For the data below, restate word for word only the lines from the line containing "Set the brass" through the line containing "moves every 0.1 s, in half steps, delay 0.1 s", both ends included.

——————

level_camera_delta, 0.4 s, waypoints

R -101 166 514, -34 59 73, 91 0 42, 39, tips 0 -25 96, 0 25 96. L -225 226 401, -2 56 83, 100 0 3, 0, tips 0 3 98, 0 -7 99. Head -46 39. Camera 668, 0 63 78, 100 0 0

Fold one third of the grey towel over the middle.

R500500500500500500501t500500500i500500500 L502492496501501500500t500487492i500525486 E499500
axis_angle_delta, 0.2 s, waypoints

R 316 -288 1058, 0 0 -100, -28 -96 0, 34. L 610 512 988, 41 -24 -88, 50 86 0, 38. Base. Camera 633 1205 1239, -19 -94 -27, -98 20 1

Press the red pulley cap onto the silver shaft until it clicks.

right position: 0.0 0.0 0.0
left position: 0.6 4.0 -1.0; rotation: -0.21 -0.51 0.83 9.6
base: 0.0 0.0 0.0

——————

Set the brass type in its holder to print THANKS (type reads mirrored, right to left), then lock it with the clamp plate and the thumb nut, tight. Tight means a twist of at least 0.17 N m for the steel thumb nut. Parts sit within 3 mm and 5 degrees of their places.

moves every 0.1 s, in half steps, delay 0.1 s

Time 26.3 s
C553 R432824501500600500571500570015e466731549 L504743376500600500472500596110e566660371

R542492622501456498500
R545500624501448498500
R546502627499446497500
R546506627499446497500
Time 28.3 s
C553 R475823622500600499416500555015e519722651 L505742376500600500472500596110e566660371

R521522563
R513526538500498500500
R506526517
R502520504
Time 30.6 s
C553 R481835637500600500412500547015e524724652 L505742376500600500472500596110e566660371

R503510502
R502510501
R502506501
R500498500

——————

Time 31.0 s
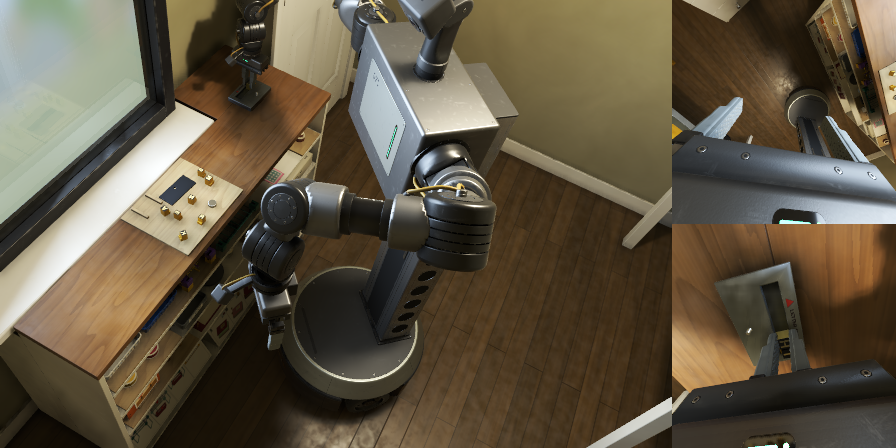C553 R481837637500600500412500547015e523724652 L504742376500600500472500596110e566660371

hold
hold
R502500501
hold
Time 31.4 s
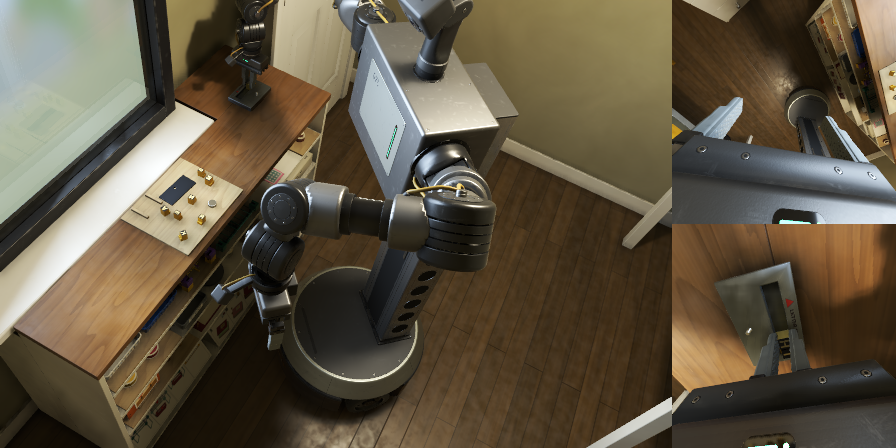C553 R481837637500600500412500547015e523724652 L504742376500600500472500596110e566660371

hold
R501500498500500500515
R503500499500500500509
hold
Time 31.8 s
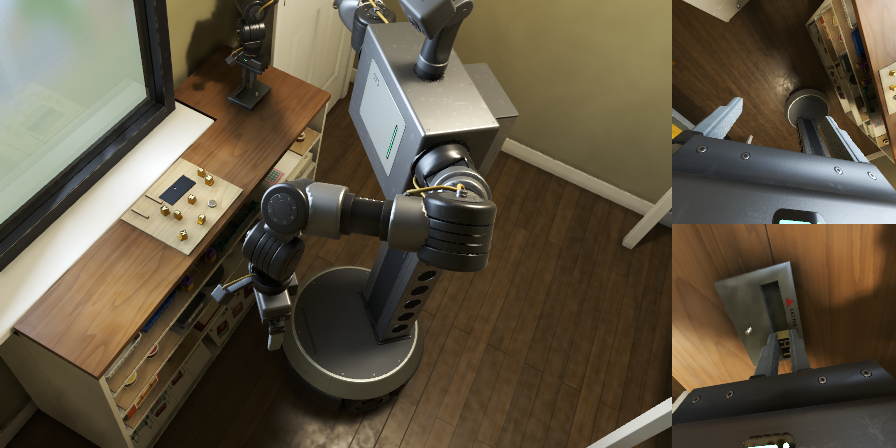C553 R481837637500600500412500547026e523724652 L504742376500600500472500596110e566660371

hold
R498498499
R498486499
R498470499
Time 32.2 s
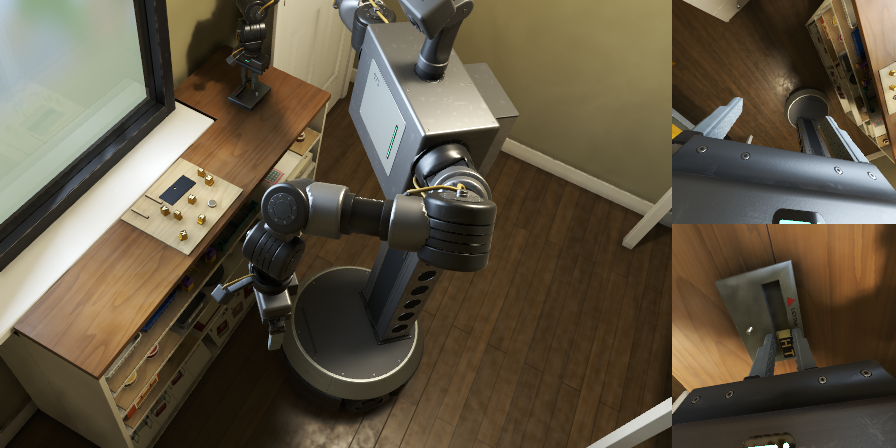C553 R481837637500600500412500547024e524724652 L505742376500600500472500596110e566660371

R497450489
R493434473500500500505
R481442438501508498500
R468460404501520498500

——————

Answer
Set the brass type in its holder to print THANKS (type reads mirrored, right to left), then lock it with the clamp plate and the thumb nut, tight. Tight means a twist of at least 0.17 N m for the steel thumb nut. Parts sit within 3 mm and 5 degrees of their places.

moves every 0.1 s, in half steps, delay 0.1 s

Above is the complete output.